Nasdaq has warned it might delist Safe Harbor Financial Services, the Denver cannabis financial service provider with a major credit union stockholder.

Safe Harbor (SHFS) reported to the SEC on Friday, April 24 that Nasdaq had sent it a delisting warning April 22 because its stock had been below $1.00 for 30 consecutive business days. Nasdaq gave the company until Oct. 19 to comply by raising its stock to $1.00 or more for at least 10 consecutive business days.

Safe Harbor also reported founder Sundie Seefried resigned April 20 from its board of directors. She served as president/CEO of Partner Colorado Credit Union of Denver ($639 million in assets, 34,667 members) until shortly before the credit union spun off its CUSO serving cannabis businesses in September 2022.

Sundie Seefried

Partner Colorado still owns about a quarter of the company's shares, which closed April 24 at $0.95, fell to $0.82 on Monday and closed at $0.84 Tuesday. The stock was last above $1.00 on March 9, closing at $1.03.

The company has been losing money, but it was able to get concessions from Partner Colorado, including its foregiving about $10 million in remaining debt to the credit union last fall. It now has no debt, and ended last year with $6.8 million in cash.

A delisting would throw the company's stock into the maw of over-the-counter trading, where investors find little research and difficulty making trades.

"The Company intends to actively monitor the bid price and may evaluate other available options to resolve the deficiency and regain compliance with the Nasdaq Marketplace Rules," the company said. "While the Company is exercising diligent efforts to maintain the listing of its Common Stock and warrants on Nasdaq, there can be no assurance that the Company will be able to regain or maintain compliance with the foregoing or other Nasdaq listing standards."

If Safe Harbor does not regain compliance by Oct. 19, it might be eligible for a second compliance period for up to an additional 180 days. If the company is delisted, it may appeal to a Nasdaq hearings panel.

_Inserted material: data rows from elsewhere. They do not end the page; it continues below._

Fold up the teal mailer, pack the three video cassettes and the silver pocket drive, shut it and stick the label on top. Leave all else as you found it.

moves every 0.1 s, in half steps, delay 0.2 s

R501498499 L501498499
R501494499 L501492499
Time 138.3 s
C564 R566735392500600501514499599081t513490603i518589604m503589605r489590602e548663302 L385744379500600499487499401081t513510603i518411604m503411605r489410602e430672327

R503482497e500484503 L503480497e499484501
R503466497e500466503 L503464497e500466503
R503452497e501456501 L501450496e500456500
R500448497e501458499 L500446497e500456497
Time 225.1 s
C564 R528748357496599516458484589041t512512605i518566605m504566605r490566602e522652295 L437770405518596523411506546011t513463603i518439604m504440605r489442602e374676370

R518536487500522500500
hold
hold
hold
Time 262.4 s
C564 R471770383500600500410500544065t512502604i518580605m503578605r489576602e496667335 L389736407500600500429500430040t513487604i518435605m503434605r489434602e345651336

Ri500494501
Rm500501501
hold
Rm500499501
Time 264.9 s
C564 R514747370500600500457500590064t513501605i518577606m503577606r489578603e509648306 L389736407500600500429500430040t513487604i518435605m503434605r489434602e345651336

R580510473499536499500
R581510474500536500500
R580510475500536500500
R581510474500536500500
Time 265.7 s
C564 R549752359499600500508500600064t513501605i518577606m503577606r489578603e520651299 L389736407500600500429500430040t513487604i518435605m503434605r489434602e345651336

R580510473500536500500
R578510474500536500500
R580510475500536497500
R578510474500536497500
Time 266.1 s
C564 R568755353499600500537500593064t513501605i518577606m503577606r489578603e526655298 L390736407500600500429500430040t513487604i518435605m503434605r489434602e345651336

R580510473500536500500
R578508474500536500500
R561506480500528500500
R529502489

This is Nasdaq's second delisting warning to Safe Harbor. It cured the first one in February 2025 with reverse stock split in which investors handed over 20 old shares to receive one new share.

Seefried, 64, resigned immediately April 20 from its board of directors "Ms. Seefried's departure is not the result of any disagreement with the Company on any matter relating to its operations, policies or practices," the company said.

Seefried was president/CEO of Partner Colorado from 2001 to 2021. In 2015 she founded the CUSO that would become Safe Harbor. She resigned as the credit union's president/CEO in June 2021 to become president/CEO of Safe Harbor Financial Services, which the credit union spun off as a public company in September 2022. She was appointed to the board in 2024.

She resigned as president/CEO of Safe Harbor in early 2025, but remained on the board until last week.

Two days later, on April 22, Safe Harbor appointed Tyler Klimas, 40, to the board as a Class III director.

Also on April 22, the board decided to increase its size from five to six members, and appointed Sean Tonner as a Class II director.

In December 2023, Klimas founded Leaf Street Strategies, a consulting firm focused on market strategy, regulatory engagement, issue advocacy and public relations in cannabis and hemp. He was previously executive director of the Nevada Cannabis Compliance Board from October 2019 to December 2023, where he led the agency's creation and oversight of Nevada's medical and adult-use cannabis markets.

Klimas is also a co-founder of the Cannabis Regulators Association (CANNRA), a nonprofit organization of chief cannabis regulators spanning more than 45 U.S. states and territories, Canada and the Netherlands."

Tonner, 55, has served as a partner at Fulcrum Group since December 2017 and is "a seasoned strategic communications and public affairs leader," the company said.

"He has advised governments and corporations globally and served in senior staff roles for presidents, prime ministers and governors," the company said. "His experience includes high-profile political campaigns, global reputation management for major brands and leadership roles across Colorado business and civic organizations."